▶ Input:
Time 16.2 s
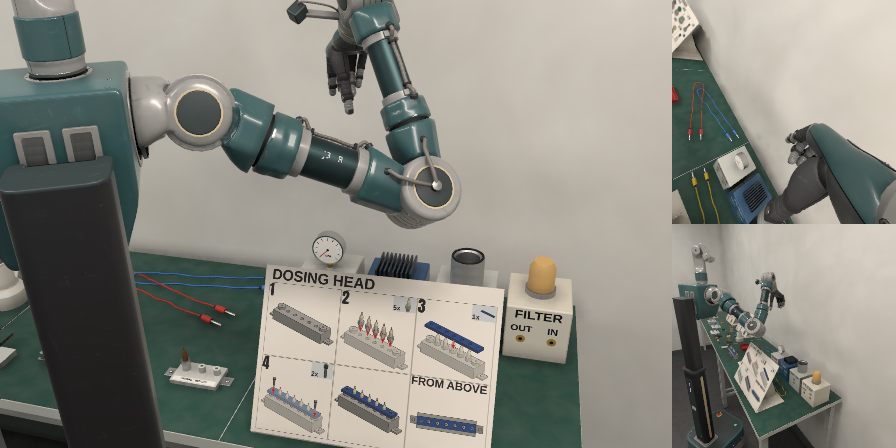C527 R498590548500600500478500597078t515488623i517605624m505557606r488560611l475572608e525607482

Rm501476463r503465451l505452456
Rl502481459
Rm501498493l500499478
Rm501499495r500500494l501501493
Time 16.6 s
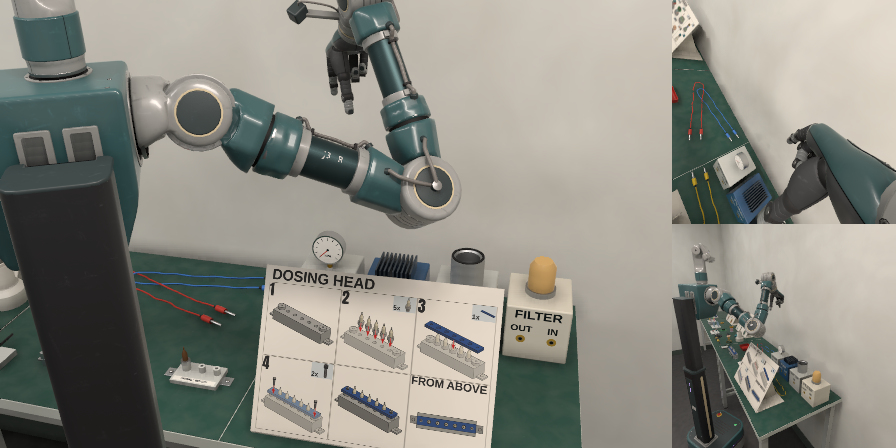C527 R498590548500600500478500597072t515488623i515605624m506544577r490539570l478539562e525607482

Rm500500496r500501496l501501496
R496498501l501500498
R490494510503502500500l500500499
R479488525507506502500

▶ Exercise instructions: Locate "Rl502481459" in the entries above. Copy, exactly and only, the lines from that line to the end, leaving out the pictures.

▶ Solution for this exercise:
Rl502481459
Rm501498493l500499478
Rm501499495r500500494l501501493
Time 16.6 s
C527 R498590548500600500478500597072t515488623i515605624m506544577r490539570l478539562e525607482

Rm500500496r500501496l501501496
R496498501l501500498
R490494510503502500500l500500499
R479488525507506502500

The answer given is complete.